Space-temporality Expression of Boseoksa Temple of traditional thought embodied
This research is a follow-up study of this author’s precedent research, ‘Euisang’s(義湘) 「Hwaeomilseungbeopgyedo(華嚴一乘法界圖)」embodied in time and space of Buseoksa Temple’. In the precedent study, the entry steps into Buseoksa Temple were interpreted with Euisang’s 「Hwaeomilseungbeopgyedo」, the areas of the past, the present and the future Buddha were classified, and space-temporality was deduced.

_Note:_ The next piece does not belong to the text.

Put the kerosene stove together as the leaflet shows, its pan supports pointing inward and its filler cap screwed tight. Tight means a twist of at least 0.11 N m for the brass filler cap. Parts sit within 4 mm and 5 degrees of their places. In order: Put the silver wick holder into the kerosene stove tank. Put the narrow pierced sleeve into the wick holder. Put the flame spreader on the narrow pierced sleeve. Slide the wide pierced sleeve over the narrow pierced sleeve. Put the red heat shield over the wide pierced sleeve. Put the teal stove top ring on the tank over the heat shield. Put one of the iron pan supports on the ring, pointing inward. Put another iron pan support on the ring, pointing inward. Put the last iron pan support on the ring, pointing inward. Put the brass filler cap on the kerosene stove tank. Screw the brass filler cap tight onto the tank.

In the follow-up study, it was approached through the traditional layout of the buildings in the style of one-pagoda, two-pagoda and Mountainous Garam(伽藍) arrangement in the pagodas and pavilions of Buseoksa Temple. In addition, the site of Buseoksa Temple has been an ideal spot around Bukak(北嶽) where traditional beliefs have been trusted since the ancient times, so has the expressions of Jeongto(淨土) ideology to make Hwaeomjong(華嚴宗) settle. Accordingly, the time and space of temples that appeared by the impact of pagodas and pavilions through traditional building layout, Hwaeom(華嚴) thought, ‘Fengshuijiri(風水地理) theory and others need to be interpreted.
When the pagodas and pavilions to which the past, present and future temporality of Buseoksa(浮石寺) Temple as a Hwaeomjong temple has been added were interpreted into the layout of the traditional temple and traditional ideas from a modern viewpoint, it was found to have the following time-space characteristics.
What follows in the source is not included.